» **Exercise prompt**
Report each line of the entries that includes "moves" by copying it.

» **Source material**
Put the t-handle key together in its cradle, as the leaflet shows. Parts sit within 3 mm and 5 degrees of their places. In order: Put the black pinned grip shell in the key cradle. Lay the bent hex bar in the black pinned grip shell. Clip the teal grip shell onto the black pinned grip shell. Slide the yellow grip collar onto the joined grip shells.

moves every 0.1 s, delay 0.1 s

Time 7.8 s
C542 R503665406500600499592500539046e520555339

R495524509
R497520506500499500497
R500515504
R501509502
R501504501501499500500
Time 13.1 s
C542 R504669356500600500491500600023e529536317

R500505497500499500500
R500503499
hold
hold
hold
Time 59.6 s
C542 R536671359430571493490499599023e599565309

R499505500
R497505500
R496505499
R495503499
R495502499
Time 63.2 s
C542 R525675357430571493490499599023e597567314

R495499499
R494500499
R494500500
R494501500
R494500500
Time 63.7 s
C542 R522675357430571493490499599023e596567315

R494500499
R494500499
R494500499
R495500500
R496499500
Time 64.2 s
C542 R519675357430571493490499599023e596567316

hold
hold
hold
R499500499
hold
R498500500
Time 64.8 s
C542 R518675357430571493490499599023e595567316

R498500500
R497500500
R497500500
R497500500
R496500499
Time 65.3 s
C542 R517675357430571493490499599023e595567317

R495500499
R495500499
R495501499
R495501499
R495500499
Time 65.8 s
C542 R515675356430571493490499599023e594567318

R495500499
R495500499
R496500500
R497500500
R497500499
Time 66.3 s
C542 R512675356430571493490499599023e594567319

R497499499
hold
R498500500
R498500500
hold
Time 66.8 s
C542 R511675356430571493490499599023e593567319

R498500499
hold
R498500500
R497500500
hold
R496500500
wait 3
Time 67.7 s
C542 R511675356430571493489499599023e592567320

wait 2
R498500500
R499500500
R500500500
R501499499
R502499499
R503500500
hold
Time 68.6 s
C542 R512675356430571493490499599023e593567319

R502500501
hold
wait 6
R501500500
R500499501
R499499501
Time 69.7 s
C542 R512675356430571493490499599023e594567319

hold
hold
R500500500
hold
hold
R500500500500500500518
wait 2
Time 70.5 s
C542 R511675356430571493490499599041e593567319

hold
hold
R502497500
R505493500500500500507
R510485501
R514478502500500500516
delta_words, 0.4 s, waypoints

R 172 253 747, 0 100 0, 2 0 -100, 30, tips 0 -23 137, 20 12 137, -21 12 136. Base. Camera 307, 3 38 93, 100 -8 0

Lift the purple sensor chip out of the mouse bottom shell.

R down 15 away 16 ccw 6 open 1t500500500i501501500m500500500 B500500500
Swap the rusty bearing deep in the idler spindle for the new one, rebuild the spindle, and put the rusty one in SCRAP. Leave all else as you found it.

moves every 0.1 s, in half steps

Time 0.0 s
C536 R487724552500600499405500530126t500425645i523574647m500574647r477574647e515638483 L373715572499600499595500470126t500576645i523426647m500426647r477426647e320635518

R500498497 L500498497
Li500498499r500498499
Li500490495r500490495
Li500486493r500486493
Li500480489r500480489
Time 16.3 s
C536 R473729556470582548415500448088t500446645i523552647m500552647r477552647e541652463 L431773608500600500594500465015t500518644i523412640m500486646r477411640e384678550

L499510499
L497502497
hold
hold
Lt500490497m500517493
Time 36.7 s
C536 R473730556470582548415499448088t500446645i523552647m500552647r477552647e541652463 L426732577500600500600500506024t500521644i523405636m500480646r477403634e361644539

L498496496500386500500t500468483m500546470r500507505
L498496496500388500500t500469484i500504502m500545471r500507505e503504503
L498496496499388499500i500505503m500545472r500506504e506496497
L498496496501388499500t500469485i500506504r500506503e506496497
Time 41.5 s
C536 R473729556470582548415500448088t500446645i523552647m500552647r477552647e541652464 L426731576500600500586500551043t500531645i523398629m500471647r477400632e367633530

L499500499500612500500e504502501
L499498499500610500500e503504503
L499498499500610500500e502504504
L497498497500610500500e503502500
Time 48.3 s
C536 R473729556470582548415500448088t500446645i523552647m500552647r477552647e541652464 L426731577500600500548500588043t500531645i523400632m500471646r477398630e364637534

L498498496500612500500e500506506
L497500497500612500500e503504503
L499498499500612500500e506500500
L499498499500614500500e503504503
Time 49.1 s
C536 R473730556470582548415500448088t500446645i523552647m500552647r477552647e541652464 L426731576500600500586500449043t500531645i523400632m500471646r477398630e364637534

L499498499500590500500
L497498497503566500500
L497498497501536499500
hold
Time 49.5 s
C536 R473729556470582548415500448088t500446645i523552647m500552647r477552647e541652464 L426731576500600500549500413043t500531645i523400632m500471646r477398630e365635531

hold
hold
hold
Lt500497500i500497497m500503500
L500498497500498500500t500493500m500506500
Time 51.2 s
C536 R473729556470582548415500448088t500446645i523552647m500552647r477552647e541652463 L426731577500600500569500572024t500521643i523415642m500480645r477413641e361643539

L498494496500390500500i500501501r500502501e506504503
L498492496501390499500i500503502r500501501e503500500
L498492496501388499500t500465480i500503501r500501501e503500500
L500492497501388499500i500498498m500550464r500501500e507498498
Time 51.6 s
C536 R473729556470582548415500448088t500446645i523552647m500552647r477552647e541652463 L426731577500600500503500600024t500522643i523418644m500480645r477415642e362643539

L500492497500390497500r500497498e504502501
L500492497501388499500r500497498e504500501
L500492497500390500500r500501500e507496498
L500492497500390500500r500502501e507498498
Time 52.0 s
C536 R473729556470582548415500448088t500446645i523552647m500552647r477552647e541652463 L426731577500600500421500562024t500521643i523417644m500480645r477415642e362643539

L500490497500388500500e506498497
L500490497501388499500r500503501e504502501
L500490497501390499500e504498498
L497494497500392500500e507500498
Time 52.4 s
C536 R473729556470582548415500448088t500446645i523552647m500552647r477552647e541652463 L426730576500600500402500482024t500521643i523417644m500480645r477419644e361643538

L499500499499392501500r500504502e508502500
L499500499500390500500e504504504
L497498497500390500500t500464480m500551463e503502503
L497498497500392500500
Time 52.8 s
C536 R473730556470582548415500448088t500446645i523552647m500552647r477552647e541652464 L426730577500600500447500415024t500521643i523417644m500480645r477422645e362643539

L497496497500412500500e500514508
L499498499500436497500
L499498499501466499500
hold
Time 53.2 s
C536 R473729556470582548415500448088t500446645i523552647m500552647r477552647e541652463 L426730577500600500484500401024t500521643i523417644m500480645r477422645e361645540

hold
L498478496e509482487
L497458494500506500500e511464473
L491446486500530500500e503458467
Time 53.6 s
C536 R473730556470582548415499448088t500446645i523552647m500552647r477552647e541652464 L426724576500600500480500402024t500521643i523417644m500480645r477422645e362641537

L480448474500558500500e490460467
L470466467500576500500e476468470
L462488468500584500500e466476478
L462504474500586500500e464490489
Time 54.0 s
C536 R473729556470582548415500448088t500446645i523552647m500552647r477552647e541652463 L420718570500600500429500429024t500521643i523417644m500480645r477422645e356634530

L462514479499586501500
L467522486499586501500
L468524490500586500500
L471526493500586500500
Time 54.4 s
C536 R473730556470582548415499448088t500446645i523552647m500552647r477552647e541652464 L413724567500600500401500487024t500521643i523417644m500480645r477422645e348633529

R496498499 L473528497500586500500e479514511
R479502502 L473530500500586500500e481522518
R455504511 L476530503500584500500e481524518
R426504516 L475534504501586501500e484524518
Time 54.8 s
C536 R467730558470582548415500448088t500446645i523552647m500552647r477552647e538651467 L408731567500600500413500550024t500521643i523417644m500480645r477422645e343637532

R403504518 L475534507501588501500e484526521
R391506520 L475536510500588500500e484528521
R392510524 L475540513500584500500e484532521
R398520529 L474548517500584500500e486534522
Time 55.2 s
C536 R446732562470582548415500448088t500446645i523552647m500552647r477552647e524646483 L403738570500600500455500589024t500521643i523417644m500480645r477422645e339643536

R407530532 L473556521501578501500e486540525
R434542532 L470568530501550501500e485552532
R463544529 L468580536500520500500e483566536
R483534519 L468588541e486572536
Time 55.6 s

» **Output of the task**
moves every 0.1 s, delay 0.1 s
moves every 0.1 s, in half steps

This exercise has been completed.